Sexism remains a pervasive form of social discrimination, reflected across multiple dimensions such as sexual violence, economic inequality, and online harassment. Recent data show that women represent around 85%-90% of sexual violence victims in the USA, Europe, Spain, and Australia. The gender pay gap continues to disadvantage women, who earn on average between 8.7% and 21.8% less than men across these same regions. In the digital sphere, women also experience disproportionate levels of harassment and discrimination, with reported rates ranging from 16% in the USA to 41% in Australia, compared to 5-26% for men. In this context, the development of AI systems capable of detecting sexism on social media presents a particularly relevant challenge. The perception of what constitutes sexist behavior or expression involves a certain degree of subjectivity, as it may be influenced by cultural norms, personal experiences, and emotional reactions that cannot be fully captured through linguistic data alone. Despite significant advances in computational modeling, the mechanisms underlying human decision-making remain only partially understood. Empirical evidence suggests that human judgments are shaped not only by conscious factors —such as socio-demographic background, prior experiences, and explicit beliefs—but also by unconscious cues, including emotions, physiological states, and sensory responses that subtly guide perception and evaluation. Current AI models, largely trained on textual or visual data, lack access to these deeper layers of cognitive and affective information, limiting their ability to replicate or interpret complex social phenomena. To bridge this gap, it becomes essential to explore new training paradigms that integrate human-centered and sensor-based data to provide richer insights into how individuals consciously and unconsciously perceive sexist content.

In EXIST 2026, we take a significant step forward by integrating the principles of Human-Centered AI (HCAI) into the development of automatic tools for detecting sexism online. Recognizing that no single interpretation can fully capture the diversity of human perception, we go beyond traditional annotation paradigms by combining Learning With Disagreement (LeWiDi) with sensor-based data (EEG, heart rate, and eye-tracking signals) collected from subjects exposed to potentially sexist content, with the aim of capturing unconscious responses to sexism. This dual approach represents a breakthrough in dataset creation for sensitive and value-laden tasks: for the first time, datasets will include not only divergent judgments from annotators, but also the embodied traces of how these content affect. This richer, multidimensional annotation process will enable the development of more inclusive, equitable, and socially aware AI systems for detecting sexism in complex multimedia formats like memes and short videos, where ambiguity and affect play a critical role.

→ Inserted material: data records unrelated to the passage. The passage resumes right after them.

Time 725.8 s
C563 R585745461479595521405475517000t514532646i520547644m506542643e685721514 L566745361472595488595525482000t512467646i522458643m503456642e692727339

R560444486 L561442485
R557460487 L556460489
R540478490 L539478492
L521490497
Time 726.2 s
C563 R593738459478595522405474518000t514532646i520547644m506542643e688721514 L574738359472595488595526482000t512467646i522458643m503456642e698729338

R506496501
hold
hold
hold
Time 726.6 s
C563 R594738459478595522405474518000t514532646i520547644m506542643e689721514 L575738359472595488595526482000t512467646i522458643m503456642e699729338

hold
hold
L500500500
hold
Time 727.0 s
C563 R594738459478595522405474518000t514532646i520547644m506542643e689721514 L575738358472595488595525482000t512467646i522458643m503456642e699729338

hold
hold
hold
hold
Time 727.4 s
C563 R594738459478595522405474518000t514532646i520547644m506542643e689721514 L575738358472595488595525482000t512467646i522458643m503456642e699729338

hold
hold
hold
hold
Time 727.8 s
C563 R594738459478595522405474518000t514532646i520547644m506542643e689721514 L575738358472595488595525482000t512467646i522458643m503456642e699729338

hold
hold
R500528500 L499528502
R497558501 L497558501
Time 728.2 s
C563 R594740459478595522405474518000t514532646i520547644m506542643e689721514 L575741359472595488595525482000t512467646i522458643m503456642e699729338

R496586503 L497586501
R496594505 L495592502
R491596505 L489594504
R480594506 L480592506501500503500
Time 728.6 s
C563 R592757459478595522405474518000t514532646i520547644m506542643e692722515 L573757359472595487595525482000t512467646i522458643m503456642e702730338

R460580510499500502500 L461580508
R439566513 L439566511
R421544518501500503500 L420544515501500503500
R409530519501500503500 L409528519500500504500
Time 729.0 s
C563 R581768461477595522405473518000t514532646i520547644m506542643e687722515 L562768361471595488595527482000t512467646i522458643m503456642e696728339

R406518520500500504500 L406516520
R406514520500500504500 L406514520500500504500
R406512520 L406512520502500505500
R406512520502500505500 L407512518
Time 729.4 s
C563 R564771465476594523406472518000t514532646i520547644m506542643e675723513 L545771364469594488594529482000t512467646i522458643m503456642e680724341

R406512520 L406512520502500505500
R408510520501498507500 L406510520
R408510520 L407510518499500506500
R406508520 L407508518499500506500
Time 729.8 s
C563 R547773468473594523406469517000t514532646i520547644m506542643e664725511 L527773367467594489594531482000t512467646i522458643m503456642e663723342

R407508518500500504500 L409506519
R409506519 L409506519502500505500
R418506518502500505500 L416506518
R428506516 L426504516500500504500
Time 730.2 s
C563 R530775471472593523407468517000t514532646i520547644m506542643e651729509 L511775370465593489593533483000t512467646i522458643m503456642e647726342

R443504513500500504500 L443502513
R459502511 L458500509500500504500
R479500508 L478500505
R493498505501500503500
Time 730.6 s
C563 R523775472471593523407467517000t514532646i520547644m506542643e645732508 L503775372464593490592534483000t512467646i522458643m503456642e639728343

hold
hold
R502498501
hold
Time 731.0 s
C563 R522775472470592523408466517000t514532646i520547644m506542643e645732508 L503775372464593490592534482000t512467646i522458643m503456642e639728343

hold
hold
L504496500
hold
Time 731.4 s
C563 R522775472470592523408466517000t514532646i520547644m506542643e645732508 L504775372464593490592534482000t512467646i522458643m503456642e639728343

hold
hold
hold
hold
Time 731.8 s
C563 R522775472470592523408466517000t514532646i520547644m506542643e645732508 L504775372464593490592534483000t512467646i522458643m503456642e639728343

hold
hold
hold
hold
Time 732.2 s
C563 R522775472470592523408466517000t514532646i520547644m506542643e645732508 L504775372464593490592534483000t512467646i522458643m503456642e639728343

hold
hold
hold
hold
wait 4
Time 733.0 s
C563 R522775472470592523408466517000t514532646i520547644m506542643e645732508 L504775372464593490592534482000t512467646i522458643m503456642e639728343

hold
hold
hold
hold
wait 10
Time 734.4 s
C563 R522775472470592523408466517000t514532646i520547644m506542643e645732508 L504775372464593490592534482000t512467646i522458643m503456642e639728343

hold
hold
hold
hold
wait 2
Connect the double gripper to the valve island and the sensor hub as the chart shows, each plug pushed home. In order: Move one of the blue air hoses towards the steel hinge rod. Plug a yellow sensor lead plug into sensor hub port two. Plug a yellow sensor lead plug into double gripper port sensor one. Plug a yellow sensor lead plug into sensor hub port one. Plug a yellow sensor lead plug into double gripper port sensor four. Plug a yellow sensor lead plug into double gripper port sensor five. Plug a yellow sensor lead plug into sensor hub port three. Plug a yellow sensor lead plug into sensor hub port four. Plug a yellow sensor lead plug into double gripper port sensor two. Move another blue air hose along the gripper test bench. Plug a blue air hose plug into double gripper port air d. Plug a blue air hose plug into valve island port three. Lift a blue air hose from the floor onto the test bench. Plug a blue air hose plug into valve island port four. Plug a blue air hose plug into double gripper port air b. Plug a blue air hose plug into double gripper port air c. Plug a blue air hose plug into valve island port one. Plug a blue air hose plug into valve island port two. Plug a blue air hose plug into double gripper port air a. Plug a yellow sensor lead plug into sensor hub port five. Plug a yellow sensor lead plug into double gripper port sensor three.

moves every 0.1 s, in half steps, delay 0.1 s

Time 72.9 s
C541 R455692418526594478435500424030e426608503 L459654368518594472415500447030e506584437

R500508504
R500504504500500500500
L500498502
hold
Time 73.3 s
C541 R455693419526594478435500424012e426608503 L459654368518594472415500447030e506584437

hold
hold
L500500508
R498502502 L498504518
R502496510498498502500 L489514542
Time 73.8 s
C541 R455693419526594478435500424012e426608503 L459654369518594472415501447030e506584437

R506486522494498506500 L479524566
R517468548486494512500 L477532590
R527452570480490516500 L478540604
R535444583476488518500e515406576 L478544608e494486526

In past editions, teams from over 50 countries submitted more than 1,700 runs, achieving remarkable outcomes, especially in the sexism detection task. However, there is still room for improvement, especially in when the problem is addressed under the LeWeDi paradigm in a multimedia context.

                               

Tasks

Building upon the EXIST 2025 dataset, this edition focuses exclusively on multimedia formats, comprising six experimental subtasks applied to images (memes) and videos (TikToks). Participants are challenged to address three main objectives: sexism identification (x.1), source intention detection (x.2), and sexism categorization (x.3).

A groundbreaking feature of this lab is the integration of Human-Centered AI principles. In the new experimental framework introduced in EXIST 2026, selected subjects were exposed to the multimedia content while their physiological and behavioral responses were continuously recorded. These multimodal signals (including eye tracking, heart rate, and EEG) enrich the traditional annotation labels, providing a deeper window into how users unconsciously process and react to sexist content in English and Spanish.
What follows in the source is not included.